A faster processor and more memory

Aug 31, 2007 13:13 GMT  ·  By

The blade server design is one of the most popular and successful designs around the server market as it allows a greater degree of flexibility than other models and comes with several practical advantages like decreased price, ease of expandability and so on while maintaining a high performance.

In order to maintain is high status on the server market IBM announced the launch of a new generation of blade servers which are based on the Cell processor and feature an increased amount of memory while supporting a high data throughput, all of them critical pieces for high-end applications. Apart from the hardware upgrades, the new generation of IBM blade servers named BladeCenter QS21 are now smaller and the manufacturing company says that 14 such servers can be fitted into each server rack, compared to only seven when talking about the previous generation, the QS20. According to the news site computerworld which cites Paula Richards, product line manager for Cell systems at IBM, the new blade design can work in the most diverse environments being able to share the same workload with systems based on the x86 or the PowerPC hardware architecture.

"We're seeing many applications where users want to actually marry a quad-core Intel or AMD blade with a Cell blade, so they can use the standard blade for basic workloads, then push their mission-critical, exotic applications off to the Cell platform," the IBM Cell server manager said. IBM will begin selling the new Cell based blade servers in October to industrial users. Based on the Cell Broadband Engine processor which was created for Sony Computer Entertainment's PlayStation 3 gaming console by a joint venture between IBM, Sony and Toshiba, the BladeCenter QS21 is especially well suited for running visual tasks like 3-D rendering and time-critical jobs like compression and encryption.
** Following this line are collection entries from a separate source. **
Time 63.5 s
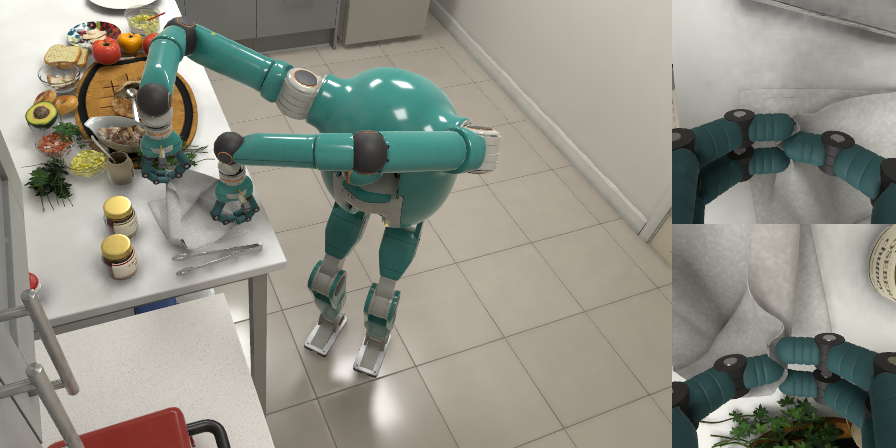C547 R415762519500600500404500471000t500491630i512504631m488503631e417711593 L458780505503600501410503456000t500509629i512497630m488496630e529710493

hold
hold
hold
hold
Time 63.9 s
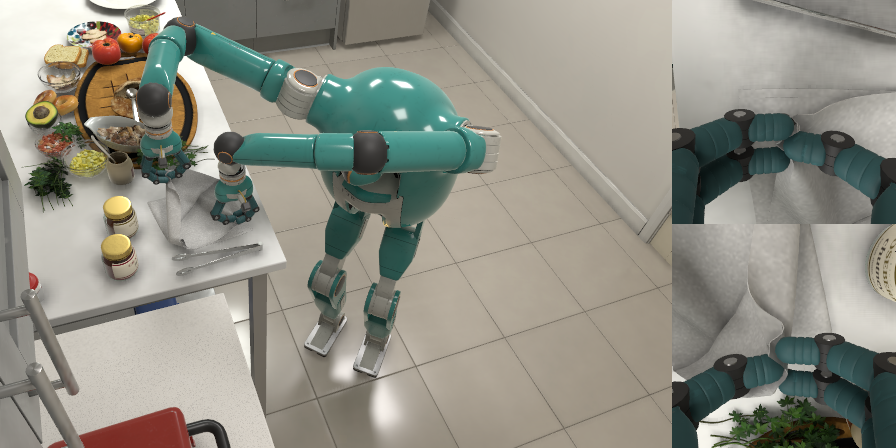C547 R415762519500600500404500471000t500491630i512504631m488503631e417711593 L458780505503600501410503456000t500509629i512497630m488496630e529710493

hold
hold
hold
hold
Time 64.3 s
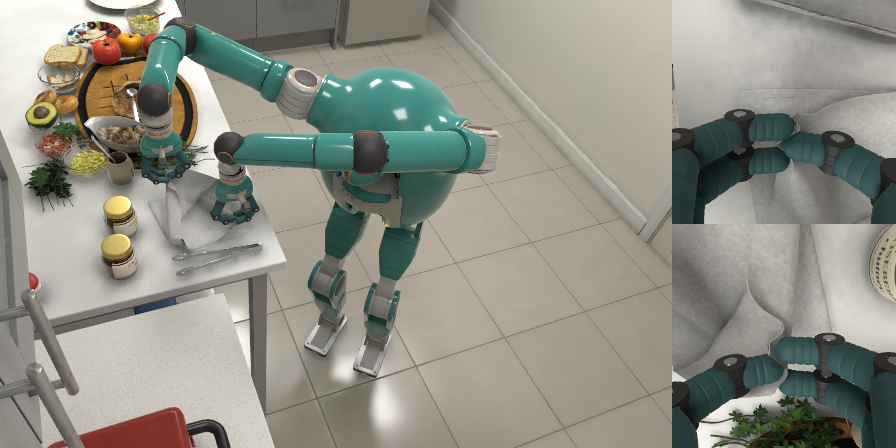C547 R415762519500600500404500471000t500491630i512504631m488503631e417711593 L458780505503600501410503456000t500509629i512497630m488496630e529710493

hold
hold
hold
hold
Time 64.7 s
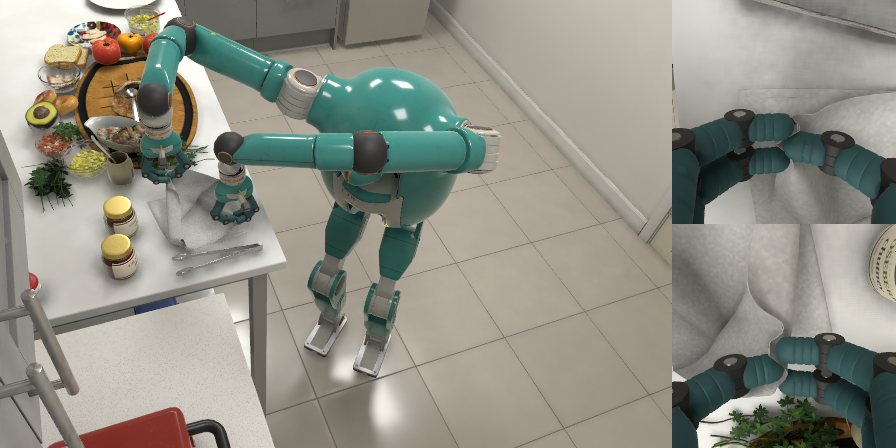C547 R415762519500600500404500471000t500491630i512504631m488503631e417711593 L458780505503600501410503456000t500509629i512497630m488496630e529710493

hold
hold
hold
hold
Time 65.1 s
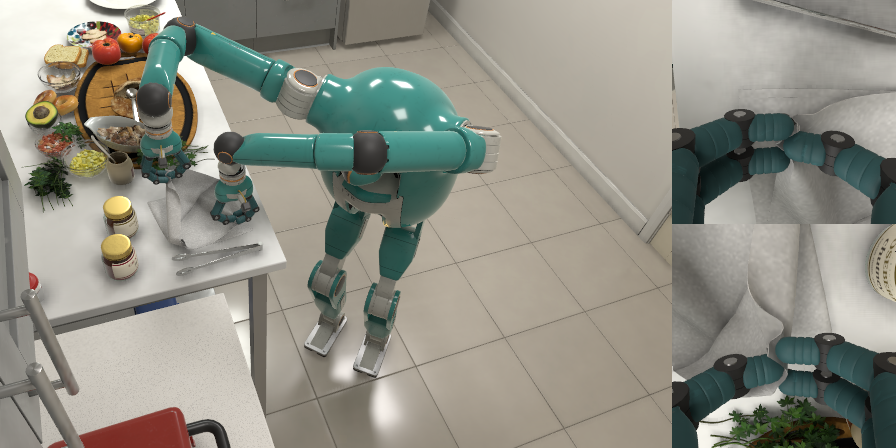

From the hardware point of view, each QS21 comes with two Cell processors running at 3.2GHz and a dual Gigabit Ethernet network connection and inside a computing cluster such a blade server can reach the mark of 6.4 TFLOPS in a BladeCenter H chassis, or 25.8 TFLOPS in a 42U rack. "We're not trying to be a general-purpose platform here. If you want to run your monthly statements or ERP, that's not what this is about," said Richards. "This is for time-critical, highly intense workloads like financial applications, digital video surveillance, medical imaging or even digital media and entertainment. Jobs where time is money."
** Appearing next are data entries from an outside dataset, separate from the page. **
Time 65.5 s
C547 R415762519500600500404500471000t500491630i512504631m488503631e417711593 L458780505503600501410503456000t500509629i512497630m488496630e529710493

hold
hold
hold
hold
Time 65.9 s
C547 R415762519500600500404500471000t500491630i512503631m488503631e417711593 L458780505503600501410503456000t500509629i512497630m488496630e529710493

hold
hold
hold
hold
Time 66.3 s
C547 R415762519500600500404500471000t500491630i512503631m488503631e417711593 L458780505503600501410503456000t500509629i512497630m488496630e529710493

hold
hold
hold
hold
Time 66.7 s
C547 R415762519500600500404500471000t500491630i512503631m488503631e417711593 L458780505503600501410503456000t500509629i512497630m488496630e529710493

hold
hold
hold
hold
This new Cell based blade server will supplement IBM's already existing line of blades which come running on several different hardware platforms like the IBM's own PowerPC chips or Intel's Xeon or Core 2 Duo chips and Advanced Micro Devices's Opteron processors. While the Xeon and Opteron based blade servers are well suited for general purpose jobs and while the PowerPC architecture is designed for a maximum performance inside an UNIX environment, the Cell based architecture is best used in image intensive applications signal processing and image analysis.